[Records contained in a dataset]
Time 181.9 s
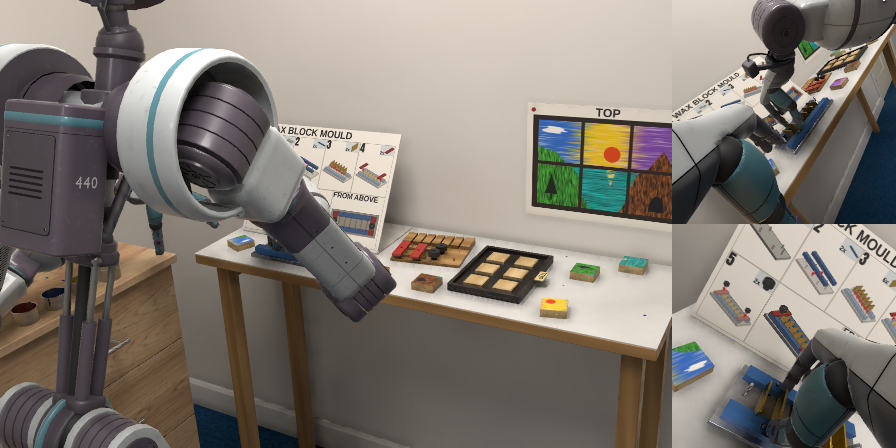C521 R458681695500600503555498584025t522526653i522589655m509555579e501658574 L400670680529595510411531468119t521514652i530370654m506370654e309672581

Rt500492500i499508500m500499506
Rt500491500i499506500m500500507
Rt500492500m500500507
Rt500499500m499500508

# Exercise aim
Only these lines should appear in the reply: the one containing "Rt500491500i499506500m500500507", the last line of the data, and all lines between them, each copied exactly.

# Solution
Rt500491500i499506500m500500507
Rt500492500m500500507
Rt500499500m499500508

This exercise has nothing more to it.